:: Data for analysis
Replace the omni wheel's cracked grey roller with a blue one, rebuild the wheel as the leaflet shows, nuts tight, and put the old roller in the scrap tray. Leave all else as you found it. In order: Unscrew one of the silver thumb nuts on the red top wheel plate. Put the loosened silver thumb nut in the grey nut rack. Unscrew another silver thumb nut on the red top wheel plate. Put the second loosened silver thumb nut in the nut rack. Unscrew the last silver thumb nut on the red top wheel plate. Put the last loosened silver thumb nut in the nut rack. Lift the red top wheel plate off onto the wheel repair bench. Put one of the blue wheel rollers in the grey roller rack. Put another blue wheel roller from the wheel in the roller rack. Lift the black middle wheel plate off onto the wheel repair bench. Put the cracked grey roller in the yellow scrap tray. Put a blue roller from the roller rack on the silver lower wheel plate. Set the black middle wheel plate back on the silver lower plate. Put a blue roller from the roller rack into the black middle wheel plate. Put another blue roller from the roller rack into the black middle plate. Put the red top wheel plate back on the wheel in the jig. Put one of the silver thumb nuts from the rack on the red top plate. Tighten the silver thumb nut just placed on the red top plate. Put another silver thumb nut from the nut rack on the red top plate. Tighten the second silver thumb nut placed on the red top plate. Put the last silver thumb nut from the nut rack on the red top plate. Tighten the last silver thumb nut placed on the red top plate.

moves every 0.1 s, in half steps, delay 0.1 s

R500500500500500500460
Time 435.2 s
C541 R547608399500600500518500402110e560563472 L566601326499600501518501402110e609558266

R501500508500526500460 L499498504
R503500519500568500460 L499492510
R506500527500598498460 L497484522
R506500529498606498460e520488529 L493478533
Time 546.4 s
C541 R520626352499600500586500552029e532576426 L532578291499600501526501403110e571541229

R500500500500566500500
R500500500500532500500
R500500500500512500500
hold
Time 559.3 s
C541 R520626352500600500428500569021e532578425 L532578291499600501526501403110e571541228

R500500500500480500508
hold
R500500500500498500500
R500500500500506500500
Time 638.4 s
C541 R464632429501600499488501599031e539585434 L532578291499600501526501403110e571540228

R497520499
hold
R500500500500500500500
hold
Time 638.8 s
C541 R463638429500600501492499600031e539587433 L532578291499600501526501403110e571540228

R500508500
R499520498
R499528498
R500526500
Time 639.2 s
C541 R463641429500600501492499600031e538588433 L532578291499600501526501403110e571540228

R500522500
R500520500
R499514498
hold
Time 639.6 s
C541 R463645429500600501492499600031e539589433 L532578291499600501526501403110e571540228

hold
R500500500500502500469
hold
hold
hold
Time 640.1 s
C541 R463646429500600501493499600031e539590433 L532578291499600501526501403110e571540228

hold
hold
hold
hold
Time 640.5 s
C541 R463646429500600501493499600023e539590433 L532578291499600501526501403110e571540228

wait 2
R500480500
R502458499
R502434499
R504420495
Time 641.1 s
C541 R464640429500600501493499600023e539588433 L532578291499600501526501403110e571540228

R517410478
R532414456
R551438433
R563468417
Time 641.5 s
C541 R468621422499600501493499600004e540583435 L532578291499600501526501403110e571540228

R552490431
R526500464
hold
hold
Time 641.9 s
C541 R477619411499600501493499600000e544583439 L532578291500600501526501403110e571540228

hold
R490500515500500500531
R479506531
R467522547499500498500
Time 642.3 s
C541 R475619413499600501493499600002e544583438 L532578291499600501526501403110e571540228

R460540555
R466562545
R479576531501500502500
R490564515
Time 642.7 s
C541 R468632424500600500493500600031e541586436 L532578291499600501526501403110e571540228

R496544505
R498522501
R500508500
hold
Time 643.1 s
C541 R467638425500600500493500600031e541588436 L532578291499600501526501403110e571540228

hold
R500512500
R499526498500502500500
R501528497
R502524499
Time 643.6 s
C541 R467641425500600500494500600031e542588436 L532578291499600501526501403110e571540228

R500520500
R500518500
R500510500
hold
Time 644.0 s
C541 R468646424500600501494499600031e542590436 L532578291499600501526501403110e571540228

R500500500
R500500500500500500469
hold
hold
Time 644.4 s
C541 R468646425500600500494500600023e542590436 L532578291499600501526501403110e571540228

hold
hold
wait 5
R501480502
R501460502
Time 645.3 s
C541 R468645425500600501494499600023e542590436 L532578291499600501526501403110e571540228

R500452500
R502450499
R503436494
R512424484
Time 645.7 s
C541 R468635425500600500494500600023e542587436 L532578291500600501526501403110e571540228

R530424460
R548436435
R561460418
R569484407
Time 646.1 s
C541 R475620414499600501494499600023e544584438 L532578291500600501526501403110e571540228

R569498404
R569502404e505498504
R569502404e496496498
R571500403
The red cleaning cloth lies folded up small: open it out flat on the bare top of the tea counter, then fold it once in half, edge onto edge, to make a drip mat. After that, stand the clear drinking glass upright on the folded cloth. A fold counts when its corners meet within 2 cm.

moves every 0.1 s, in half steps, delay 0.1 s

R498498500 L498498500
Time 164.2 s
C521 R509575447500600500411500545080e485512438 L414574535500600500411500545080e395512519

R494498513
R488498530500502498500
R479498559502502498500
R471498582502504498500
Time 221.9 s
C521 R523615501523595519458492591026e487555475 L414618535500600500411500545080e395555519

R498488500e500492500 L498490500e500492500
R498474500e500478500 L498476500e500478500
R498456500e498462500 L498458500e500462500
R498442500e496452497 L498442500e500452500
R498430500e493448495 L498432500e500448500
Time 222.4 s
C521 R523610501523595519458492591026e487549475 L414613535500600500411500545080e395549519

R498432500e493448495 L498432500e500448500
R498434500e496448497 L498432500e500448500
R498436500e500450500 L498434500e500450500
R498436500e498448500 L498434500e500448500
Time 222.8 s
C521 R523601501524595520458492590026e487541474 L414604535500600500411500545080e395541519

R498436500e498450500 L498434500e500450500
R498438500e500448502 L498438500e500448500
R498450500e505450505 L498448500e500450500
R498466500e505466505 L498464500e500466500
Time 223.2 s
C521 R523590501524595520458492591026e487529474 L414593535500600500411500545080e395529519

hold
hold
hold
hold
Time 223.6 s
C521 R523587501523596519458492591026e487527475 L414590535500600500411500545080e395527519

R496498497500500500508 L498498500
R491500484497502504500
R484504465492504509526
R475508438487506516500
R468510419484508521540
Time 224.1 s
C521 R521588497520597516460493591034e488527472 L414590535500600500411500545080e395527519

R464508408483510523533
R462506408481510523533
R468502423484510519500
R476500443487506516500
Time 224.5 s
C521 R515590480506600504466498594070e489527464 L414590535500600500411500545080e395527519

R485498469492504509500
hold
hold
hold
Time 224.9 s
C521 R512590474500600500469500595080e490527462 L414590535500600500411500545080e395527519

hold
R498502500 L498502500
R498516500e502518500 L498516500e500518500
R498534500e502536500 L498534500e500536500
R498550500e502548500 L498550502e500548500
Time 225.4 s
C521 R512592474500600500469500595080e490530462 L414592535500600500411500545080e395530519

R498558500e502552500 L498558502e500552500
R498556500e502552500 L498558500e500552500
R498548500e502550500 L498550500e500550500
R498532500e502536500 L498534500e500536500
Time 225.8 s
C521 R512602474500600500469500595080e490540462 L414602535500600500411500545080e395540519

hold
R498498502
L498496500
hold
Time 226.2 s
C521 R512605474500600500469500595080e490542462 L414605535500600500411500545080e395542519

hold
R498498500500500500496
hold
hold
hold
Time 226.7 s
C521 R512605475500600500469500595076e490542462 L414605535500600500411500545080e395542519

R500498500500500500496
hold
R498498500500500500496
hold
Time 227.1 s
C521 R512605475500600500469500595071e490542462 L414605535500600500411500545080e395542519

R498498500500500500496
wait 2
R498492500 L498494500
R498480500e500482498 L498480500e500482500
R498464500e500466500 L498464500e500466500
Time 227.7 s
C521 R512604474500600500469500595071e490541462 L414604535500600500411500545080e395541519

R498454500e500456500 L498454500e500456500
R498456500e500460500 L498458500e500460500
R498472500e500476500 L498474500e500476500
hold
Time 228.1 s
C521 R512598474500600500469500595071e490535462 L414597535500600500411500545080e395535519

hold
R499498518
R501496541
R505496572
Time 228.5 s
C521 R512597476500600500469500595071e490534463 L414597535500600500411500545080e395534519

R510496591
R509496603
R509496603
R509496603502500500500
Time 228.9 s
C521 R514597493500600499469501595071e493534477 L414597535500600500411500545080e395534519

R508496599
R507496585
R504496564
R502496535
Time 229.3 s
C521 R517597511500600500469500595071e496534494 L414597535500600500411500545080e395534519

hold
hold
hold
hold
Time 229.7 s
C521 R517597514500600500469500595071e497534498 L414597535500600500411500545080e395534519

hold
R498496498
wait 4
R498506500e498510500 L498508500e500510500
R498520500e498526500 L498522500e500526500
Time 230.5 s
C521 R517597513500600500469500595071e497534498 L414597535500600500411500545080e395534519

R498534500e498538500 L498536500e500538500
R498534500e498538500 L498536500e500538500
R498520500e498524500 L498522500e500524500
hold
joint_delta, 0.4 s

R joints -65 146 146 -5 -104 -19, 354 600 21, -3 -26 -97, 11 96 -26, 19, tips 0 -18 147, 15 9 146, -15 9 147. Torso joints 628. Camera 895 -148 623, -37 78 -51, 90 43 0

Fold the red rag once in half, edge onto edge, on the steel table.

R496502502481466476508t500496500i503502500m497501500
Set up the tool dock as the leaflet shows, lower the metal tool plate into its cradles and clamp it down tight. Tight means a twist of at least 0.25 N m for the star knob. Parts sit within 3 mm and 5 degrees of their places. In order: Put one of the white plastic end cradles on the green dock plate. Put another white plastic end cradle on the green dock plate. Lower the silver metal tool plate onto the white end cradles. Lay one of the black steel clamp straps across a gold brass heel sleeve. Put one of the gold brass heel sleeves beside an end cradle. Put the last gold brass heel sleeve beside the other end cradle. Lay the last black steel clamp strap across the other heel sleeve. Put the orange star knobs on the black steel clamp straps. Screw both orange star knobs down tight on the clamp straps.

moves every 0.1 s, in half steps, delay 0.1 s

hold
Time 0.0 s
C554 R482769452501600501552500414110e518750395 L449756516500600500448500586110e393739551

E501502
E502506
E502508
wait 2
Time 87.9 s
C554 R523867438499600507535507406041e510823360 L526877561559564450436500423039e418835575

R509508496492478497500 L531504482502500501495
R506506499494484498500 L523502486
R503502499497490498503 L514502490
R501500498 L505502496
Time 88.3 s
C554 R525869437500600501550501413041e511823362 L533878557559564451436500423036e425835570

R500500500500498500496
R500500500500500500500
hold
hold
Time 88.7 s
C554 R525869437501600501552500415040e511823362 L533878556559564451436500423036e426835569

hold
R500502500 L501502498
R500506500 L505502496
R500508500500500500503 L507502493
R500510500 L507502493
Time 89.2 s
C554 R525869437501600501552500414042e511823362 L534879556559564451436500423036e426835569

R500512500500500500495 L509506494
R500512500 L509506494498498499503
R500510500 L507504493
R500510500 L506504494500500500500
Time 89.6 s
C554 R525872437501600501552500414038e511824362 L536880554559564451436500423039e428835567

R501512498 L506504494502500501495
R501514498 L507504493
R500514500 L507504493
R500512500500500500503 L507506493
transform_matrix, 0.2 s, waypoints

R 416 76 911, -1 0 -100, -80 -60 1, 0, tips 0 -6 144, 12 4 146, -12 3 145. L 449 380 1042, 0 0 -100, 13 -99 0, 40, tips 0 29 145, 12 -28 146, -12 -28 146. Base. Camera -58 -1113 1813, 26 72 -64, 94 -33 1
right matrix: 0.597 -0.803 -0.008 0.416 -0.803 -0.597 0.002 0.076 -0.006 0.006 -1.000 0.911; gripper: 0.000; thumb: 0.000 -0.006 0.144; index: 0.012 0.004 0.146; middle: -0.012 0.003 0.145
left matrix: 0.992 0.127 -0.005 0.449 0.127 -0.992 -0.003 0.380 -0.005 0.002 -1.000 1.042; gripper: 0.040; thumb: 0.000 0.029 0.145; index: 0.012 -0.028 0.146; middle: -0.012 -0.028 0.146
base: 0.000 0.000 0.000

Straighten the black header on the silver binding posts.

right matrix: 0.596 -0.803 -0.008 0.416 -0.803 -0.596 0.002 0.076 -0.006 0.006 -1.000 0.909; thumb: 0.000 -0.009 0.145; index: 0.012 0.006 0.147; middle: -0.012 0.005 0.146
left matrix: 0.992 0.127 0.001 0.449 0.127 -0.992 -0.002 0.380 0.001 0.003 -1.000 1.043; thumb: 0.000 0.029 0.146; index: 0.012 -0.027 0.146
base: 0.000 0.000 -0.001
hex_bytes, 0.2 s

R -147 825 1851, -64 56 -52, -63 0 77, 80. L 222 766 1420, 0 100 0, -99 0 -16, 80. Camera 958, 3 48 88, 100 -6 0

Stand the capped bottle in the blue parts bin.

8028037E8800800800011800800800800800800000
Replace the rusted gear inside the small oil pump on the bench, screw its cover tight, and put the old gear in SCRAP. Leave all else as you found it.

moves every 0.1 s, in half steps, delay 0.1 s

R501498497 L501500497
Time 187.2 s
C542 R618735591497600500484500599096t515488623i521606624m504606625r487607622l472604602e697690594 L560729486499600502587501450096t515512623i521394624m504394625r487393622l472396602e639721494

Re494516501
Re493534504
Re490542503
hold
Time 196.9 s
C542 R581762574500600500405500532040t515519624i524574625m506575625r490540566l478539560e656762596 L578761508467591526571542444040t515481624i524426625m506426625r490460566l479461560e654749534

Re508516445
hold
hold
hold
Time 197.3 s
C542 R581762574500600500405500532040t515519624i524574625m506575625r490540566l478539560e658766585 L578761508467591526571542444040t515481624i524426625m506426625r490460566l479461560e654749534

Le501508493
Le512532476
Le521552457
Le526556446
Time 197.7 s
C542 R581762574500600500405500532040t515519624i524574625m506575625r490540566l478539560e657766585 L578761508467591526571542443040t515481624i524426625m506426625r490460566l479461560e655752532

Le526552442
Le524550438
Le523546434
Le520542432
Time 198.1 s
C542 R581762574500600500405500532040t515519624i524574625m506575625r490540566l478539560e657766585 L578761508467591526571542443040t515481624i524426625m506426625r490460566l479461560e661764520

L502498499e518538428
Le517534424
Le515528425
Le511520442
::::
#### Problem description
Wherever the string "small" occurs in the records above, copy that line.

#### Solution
The red cleaning cloth lies folded up small: open it out flat on the bare top of the tea counter, then fold it once in half, edge onto edge, to make a drip mat. After that, stand the clear drinking glass upright on the folded cloth. A fold counts when its corners meet within 2 cm.
Replace the rusted gear inside the small oil pump on the bench, screw its cover tight, and put the old gear in SCRAP. Leave all else as you found it.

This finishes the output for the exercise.